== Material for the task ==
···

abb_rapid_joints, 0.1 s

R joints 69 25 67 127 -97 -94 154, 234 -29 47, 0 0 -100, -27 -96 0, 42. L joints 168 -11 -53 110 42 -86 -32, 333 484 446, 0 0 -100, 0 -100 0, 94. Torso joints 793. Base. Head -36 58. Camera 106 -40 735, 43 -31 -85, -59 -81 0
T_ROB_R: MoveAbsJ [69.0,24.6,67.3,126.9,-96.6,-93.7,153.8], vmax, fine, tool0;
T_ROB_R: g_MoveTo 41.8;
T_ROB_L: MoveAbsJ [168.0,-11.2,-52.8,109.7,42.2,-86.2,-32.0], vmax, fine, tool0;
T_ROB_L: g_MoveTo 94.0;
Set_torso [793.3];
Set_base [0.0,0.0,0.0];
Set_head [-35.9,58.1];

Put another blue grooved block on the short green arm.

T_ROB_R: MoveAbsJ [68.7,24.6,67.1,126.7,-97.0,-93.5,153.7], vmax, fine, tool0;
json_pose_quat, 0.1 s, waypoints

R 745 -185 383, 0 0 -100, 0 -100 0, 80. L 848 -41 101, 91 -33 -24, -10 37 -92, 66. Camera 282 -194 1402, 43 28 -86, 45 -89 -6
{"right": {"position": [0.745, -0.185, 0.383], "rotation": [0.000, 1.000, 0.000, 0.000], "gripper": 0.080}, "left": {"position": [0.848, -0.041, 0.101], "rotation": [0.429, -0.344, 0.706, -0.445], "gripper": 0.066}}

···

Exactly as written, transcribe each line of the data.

abb_rapid_joints, 0.1 s

R joints 69 25 67 127 -97 -94 154, 234 -29 47, 0 0 -100, -27 -96 0, 42. L joints 168 -11 -53 110 42 -86 -32, 333 484 446, 0 0 -100, 0 -100 0, 94. Torso joints 793. Base. Head -36 58. Camera 106 -40 735, 43 -31 -85, -59 -81 0
T_ROB_R: MoveAbsJ [69.0,24.6,67.3,126.9,-96.6,-93.7,153.8], vmax, fine, tool0;
T_ROB_R: g_MoveTo 41.8;
T_ROB_L: MoveAbsJ [168.0,-11.2,-52.8,109.7,42.2,-86.2,-32.0], vmax, fine, tool0;
T_ROB_L: g_MoveTo 94.0;
Set_torso [793.3];
Set_base [0.0,0.0,0.0];
Set_head [-35.9,58.1];

Put another blue grooved block on the short green arm.

T_ROB_R: MoveAbsJ [68.7,24.6,67.1,126.7,-97.0,-93.5,153.7], vmax, fine, tool0;
json_pose_quat, 0.1 s, waypoints

R 745 -185 383, 0 0 -100, 0 -100 0, 80. L 848 -41 101, 91 -33 -24, -10 37 -92, 66. Camera 282 -194 1402, 43 28 -86, 45 -89 -6
{"right": {"position": [0.745, -0.185, 0.383], "rotation": [0.000, 1.000, 0.000, 0.000], "gripper": 0.080}, "left": {"position": [0.848, -0.041, 0.101], "rotation": [0.429, -0.344, 0.706, -0.445], "gripper": 0.066}}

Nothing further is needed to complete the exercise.